Entre custo e consumo: como a indústria do sono enfrenta a nova pressão global
Por Olga Fonseca
Existe hoje uma forte pressão de custos em diversas matérias-primas utilizadas na fabricação de colchões e móveis devido à situação geopolítica internacional. Nos últimos meses, percebo que houve um aumento em itens como aço, poliéster, polietileno, fios têxteis e espumas de poliuretano, componentes importantes para colchões, bases e móveis estofados.
Parte desse impacto só não foi maior até agora porque o câmbio está mais favorável. Mesmo assim, já tivemos reajustes próximos de 7% em alguns grupos de produtos e existem novas pressões previstas para as próximas semanas.
Analistas do setor já estão chamando o momento de Tempestade Perfeita. Eu prefiro ser otimista, sempre. Trabalho na indústria colchoeira há muitos anos, estou acostumada com as tempestades e, de uma forma ou de outra, vamos nos manter. Afinal de contas, para enfrentar dificuldades, tempestades, raios e trovões, as pessoas precisam dormir bem.

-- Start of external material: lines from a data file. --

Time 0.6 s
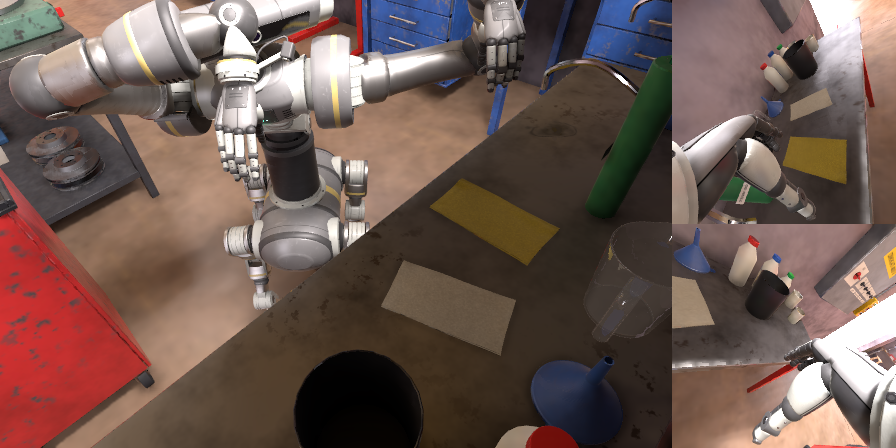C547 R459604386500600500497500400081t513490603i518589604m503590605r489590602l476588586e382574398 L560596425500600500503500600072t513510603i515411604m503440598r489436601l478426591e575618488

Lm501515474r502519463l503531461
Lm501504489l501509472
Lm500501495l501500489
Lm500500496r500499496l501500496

Essa pressão não acontece apenas no setor moveleiro. Nesse sentido, o marketing faz o que pode. Vemos campanhas de anúncio de Black Friday em maio como a excelente iniciativa com o tema “sabor Black Friday”, usando o Toguro com a Luiza Helena (verdadeiras, porque de fato maio está com preços bem melhores do que novembro).

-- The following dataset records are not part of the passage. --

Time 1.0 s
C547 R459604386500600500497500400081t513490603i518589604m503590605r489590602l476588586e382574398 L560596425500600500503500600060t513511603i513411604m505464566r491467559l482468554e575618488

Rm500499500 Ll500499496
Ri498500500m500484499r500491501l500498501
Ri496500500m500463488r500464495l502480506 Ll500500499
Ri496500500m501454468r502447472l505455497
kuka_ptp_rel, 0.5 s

Por aqui, também temos nossa campanha “sabor Black Friday” com alguns poucos produtos que temos em estoque e que faremos troca de coleção. O restante temos que confiar no trabalho que fazemos com a marca e na excelência de nossos produtos para ter fluxo nas lojas. Confiar que os consumidores vão investir em boas noites de sono porque, quando a tempestade passar, o sol vai se abrir para quem está preparado e saudável.